The Maratha Kranti Morcha on Wednesday, July 25, called off its state-wide bandh after intensified protests in which several incidents of violence were reported, despite a call for ‘peaceful’ strike.
The Marathas, who are demanding reservation in jobs and education, said they now plan to gherao ‘Varsha’, the official residence of the chief minister in Mumbai, press for his resignation and seek settlement of their demands, said a report in The Indian Express (IE).
Earlier, at least three buses were put on fire and nine others were deflated. Protesters blocked arterial roads, including the Mumbai-Pune highway and the Eastern Expressway, and forced shops to shut in pockets of Raigad, reported NDTV. Local train routes were blocked in Jogeshwari and near Thane. Violent protests had erupted in parts of the state on Tuesday after a protester committed suicide by jumping into a river in Aurangabad.
Essential services like hospitals, school, medical were exempted from the Bandh. Chief Minister Devendra Fadnavis had on Tuesday called for an emergency high-level meeting to review the “progress” made by the Maharashtra State Backward Class Commission on the issue.
The Maratha leaders said they want the government to give them OBC status – not reservation directly, because any quota, beyond the existing 50 per cent, would be difficult to implement. The logic is that if the Marathas are granted OBC status, they would qualify for the existing OBC quotas.
In a scheduled recruitment to 72,000 government jobs, chief minister Fadnavis had promised that the government would keep 16 per cent positions reserved for the Marathas. “There would be no injustice meted out to the Maratha community.”

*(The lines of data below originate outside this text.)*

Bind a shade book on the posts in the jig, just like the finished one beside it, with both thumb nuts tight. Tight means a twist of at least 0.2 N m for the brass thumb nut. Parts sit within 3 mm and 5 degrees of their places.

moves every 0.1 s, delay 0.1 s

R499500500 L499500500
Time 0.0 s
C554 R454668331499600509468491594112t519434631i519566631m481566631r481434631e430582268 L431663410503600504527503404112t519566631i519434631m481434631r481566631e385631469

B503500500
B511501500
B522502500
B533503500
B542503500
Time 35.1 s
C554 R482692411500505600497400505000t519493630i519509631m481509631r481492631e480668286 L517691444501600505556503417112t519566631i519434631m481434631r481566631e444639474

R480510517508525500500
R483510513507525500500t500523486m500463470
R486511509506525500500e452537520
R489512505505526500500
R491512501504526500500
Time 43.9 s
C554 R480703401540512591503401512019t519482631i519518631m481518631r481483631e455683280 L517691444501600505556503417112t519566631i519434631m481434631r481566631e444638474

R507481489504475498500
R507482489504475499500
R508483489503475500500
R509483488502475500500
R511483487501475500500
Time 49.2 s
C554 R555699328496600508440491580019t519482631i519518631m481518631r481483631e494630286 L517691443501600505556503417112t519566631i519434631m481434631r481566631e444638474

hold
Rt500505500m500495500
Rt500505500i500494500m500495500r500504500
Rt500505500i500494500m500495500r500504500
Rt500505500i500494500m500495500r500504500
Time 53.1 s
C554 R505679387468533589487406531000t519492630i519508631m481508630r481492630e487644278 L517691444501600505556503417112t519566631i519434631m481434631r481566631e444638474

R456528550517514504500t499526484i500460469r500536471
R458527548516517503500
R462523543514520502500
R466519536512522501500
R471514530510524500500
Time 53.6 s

The protests come two years after the Maratha community took to streets across Maharashtra holding silent marches and demanding quota in jobs. Marathas form 33 per cent of the state’s population, according to a report in IE.
For the last four-five days, Maharashtra has been witnessing sporadic incidents of violence like torching of buses, tyres and rasta rokos mainly in Marathwada, western Maharashtra and Konkan regions, said media reports. Activists under the umbrella of the Maratha Kranti Morcha are holding sit-in agitations in some districts like Beed and Nashik. One of the protesters on Monday took “jal samadhi” in Godavari river in Aurangabad.
Maratha leaders denied that their fresh agitation is linked to next year’s general elections. According to an IE report, they say the immediate trigger for their protest is the announcement by Fadnavis in the state Assembly on July 20 that his government would provide 16 per cent reservation in government jobs to the Maratha community.
The CM had said a recruitment drive would be taken up once Maratha reservation gets constitutional and legal sanction. “There would be no injustice meted out to the Maratha community,” he had said.
But Maratha leaders say they want the government to give them OBC status and not reservation because any reservation, beyond the existing 50 per cent, would be difficult to implement. On the other hand, if the Marathas are granted OBC status, they would qualify for the existing OBC quotas.
“The Maharashtra government can easily convene a special session of the state legislature and take a final decision according OBC status to the community. But it does not have the political will power to do. It wants to carry on with its game of playing with the sentiments of the Maratha community and wreck the lives of thousands of youths,” said Manoj Akhare, one of the coordinators of Maratha Kranti Morcha, the umbrella body leading the agitation.
While the government says the Backward Class Commission was already considering the proposal to accord OBC status to Marathas, and its work was going on, the community claims that the government need not wait for the commission to finalise its report. “We do not know when the commission will complete its work. This means the government will not be able to take the decision as in a few months’ time the general elections will be upon us. The government will get a chance to play votebank politics by promising quota for the community during election campaigning,” the community leaders say.